The fashionable quarter of Porthgwarra is “The Terrace,” consisting of three well-built eight-roomed houses on the top of a cliff, within a stone’s throw of the sea, which is reached by steps cut in the red sandstone. These three houses, and others in the coombe, take lodgers during the season, the rent for each room varying from 8s. to 10s. per week. Behind the Terrace rises another cliff, the summit of which is easily attained, and from which a long stretch of down, interspersed with ravines and coombes, extends to Penzance. Opposite the Terrace is the cliff leading to Land’s End, crowned with the old-fashioned beacons which served as steering-points for the vessels in ancient days, and which look to the uninitiated like huge red extinguishers. 
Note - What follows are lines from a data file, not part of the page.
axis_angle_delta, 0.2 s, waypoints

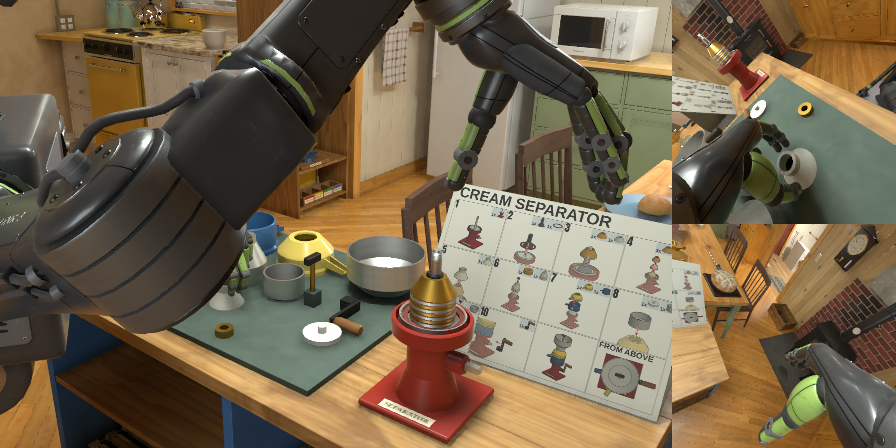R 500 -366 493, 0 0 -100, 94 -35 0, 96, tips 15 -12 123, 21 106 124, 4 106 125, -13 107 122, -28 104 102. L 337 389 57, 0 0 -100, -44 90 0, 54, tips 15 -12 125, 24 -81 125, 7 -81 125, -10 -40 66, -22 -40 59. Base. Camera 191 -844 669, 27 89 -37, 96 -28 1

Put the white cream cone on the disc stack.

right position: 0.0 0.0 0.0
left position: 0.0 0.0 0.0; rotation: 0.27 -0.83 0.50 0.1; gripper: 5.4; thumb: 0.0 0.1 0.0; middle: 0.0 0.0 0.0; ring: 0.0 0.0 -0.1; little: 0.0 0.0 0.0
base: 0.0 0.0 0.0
Between this cliff and the Terrace lies the cove where the boats are drawn up, the nets mended, and which may be considered the village of Porthgwarra. Shops there are none absolutely none. The visitor must bring what he needs in every shape save food, or be prepared to send to Penzance for it. Bread, butter, milk, and eggs are obtainable from the different farmhouses, and are delivered at the door; meat is obtained from a roving butcher with a cart; fish can be obtained with ease if the weather be calm. When the haul has been a good one, you are invited to go down to the boats and help yourself to almost any- thing you take a fancy to; but lobsters, which they keep in “cellars” constructed amongst the rocks, which are covered with water at high tide, have to be paid for. When we went down with one of the fishermen to obtain a lobster he was careful to explain to us, as he took the padlock off his cellar, that they were kept locked, not because the fisher- men distrusted each other, but because visitors might lift up the lid and forget to replace it, whereby the lobsters and crabs would be lost. Groceries have to be obtained from Penzance, and are brought by the carrier at a trifling expense. Alcohol is not to be obtained in any form whatever in the village or neighbourhood, all the inhabitants being teetotallers.’